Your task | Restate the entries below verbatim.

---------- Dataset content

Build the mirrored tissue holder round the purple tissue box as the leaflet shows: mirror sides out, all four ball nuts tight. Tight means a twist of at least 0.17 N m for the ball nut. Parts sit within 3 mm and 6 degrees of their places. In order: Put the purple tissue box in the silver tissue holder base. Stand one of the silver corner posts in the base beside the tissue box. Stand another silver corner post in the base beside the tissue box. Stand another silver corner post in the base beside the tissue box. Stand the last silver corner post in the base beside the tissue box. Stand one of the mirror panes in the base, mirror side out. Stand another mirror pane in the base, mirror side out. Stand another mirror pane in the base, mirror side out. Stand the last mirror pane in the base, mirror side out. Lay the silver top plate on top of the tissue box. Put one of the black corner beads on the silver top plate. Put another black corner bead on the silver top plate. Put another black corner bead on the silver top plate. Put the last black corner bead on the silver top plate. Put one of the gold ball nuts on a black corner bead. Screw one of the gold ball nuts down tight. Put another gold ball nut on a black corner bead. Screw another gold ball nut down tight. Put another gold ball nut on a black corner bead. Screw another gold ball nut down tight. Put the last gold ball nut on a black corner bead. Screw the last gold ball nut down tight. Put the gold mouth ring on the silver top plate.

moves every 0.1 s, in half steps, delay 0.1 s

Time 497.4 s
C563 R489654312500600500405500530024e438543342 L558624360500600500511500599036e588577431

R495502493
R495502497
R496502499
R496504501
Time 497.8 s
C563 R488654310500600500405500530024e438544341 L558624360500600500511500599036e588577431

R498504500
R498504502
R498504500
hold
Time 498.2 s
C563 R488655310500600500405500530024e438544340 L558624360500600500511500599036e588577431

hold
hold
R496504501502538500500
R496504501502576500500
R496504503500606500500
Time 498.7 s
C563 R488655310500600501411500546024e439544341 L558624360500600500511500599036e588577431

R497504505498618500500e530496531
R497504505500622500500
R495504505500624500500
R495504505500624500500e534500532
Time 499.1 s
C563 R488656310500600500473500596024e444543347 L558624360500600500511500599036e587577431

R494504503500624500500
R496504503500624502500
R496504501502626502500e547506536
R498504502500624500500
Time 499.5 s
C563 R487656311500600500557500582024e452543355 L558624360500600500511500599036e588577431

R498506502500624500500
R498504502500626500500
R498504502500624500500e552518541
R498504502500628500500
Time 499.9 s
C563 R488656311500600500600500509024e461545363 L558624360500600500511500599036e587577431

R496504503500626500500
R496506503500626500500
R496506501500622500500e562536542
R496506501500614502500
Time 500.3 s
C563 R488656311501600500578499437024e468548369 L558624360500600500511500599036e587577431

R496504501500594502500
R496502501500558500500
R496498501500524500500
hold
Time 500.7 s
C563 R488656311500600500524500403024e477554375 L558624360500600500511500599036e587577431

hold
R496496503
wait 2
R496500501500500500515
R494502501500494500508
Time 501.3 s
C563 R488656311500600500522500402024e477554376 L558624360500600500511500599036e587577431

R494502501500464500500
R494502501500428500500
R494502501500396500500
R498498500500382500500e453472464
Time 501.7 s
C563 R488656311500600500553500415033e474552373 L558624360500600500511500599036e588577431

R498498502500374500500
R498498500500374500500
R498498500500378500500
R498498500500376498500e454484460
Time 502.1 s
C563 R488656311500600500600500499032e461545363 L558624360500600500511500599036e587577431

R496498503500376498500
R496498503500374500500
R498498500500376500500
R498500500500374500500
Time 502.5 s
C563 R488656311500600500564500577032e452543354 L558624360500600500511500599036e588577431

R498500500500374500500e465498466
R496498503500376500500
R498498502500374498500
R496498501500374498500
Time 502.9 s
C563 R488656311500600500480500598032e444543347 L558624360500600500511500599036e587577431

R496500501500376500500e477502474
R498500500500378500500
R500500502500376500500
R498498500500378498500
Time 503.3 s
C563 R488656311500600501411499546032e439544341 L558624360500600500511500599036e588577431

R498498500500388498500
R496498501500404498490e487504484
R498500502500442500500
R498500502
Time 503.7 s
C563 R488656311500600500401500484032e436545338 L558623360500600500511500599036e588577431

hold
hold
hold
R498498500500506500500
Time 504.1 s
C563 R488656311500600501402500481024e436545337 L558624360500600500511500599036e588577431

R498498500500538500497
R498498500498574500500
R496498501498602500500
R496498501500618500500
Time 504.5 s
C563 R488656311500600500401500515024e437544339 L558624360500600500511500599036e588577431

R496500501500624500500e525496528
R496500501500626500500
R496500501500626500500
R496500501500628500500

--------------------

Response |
Build the mirrored tissue holder round the purple tissue box as the leaflet shows: mirror sides out, all four ball nuts tight. Tight means a twist of at least 0.17 N m for the ball nut. Parts sit within 3 mm and 6 degrees of their places. In order: Put the purple tissue box in the silver tissue holder base. Stand one of the silver corner posts in the base beside the tissue box. Stand another silver corner post in the base beside the tissue box. Stand another silver corner post in the base beside the tissue box. Stand the last silver corner post in the base beside the tissue box. Stand one of the mirror panes in the base, mirror side out. Stand another mirror pane in the base, mirror side out. Stand another mirror pane in the base, mirror side out. Stand the last mirror pane in the base, mirror side out. Lay the silver top plate on top of the tissue box. Put one of the black corner beads on the silver top plate. Put another black corner bead on the silver top plate. Put another black corner bead on the silver top plate. Put the last black corner bead on the silver top plate. Put one of the gold ball nuts on a black corner bead. Screw one of the gold ball nuts down tight. Put another gold ball nut on a black corner bead. Screw another gold ball nut down tight. Put another gold ball nut on a black corner bead. Screw another gold ball nut down tight. Put the last gold ball nut on a black corner bead. Screw the last gold ball nut down tight. Put the gold mouth ring on the silver top plate.

moves every 0.1 s, in half steps, delay 0.1 s

Time 497.4 s
C563 R489654312500600500405500530024e438543342 L558624360500600500511500599036e588577431

R495502493
R495502497
R496502499
R496504501
Time 497.8 s
C563 R488654310500600500405500530024e438544341 L558624360500600500511500599036e588577431

R498504500
R498504502
R498504500
hold
Time 498.2 s
C563 R488655310500600500405500530024e438544340 L558624360500600500511500599036e588577431

hold
hold
R496504501502538500500
R496504501502576500500
R496504503500606500500
Time 498.7 s
C563 R488655310500600501411500546024e439544341 L558624360500600500511500599036e588577431

R497504505498618500500e530496531
R497504505500622500500
R495504505500624500500
R495504505500624500500e534500532
Time 499.1 s
C563 R488656310500600500473500596024e444543347 L558624360500600500511500599036e587577431

R494504503500624500500
R496504503500624502500
R496504501502626502500e547506536
R498504502500624500500
Time 499.5 s
C563 R487656311500600500557500582024e452543355 L558624360500600500511500599036e588577431

R498506502500624500500
R498504502500626500500
R498504502500624500500e552518541
R498504502500628500500
Time 499.9 s
C563 R488656311500600500600500509024e461545363 L558624360500600500511500599036e587577431

R496504503500626500500
R496506503500626500500
R496506501500622500500e562536542
R496506501500614502500
Time 500.3 s
C563 R488656311501600500578499437024e468548369 L558624360500600500511500599036e587577431

R496504501500594502500
R496502501500558500500
R496498501500524500500
hold
Time 500.7 s
C563 R488656311500600500524500403024e477554375 L558624360500600500511500599036e587577431

hold
R496496503
wait 2
R496500501500500500515
R494502501500494500508
Time 501.3 s
C563 R488656311500600500522500402024e477554376 L558624360500600500511500599036e587577431

R494502501500464500500
R494502501500428500500
R494502501500396500500
R498498500500382500500e453472464
Time 501.7 s
C563 R488656311500600500553500415033e474552373 L558624360500600500511500599036e588577431

R498498502500374500500
R498498500500374500500
R498498500500378500500
R498498500500376498500e454484460
Time 502.1 s
C563 R488656311500600500600500499032e461545363 L558624360500600500511500599036e587577431

R496498503500376498500
R496498503500374500500
R498498500500376500500
R498500500500374500500
Time 502.5 s
C563 R488656311500600500564500577032e452543354 L558624360500600500511500599036e588577431

R498500500500374500500e465498466
R496498503500376500500
R498498502500374498500
R496498501500374498500
Time 502.9 s
C563 R488656311500600500480500598032e444543347 L558624360500600500511500599036e587577431

R496500501500376500500e477502474
R498500500500378500500
R500500502500376500500
R498498500500378498500
Time 503.3 s
C563 R488656311500600501411499546032e439544341 L558624360500600500511500599036e588577431

R498498500500388498500
R496498501500404498490e487504484
R498500502500442500500
R498500502
Time 503.7 s
C563 R488656311500600500401500484032e436545338 L558623360500600500511500599036e588577431

hold
hold
hold
R498498500500506500500
Time 504.1 s
C563 R488656311500600501402500481024e436545337 L558624360500600500511500599036e588577431

R498498500500538500497
R498498500498574500500
R496498501498602500500
R496498501500618500500
Time 504.5 s
C563 R488656311500600500401500515024e437544339 L558624360500600500511500599036e588577431

R496500501500624500500e525496528
R496500501500626500500
R496500501500626500500
R496500501500628500500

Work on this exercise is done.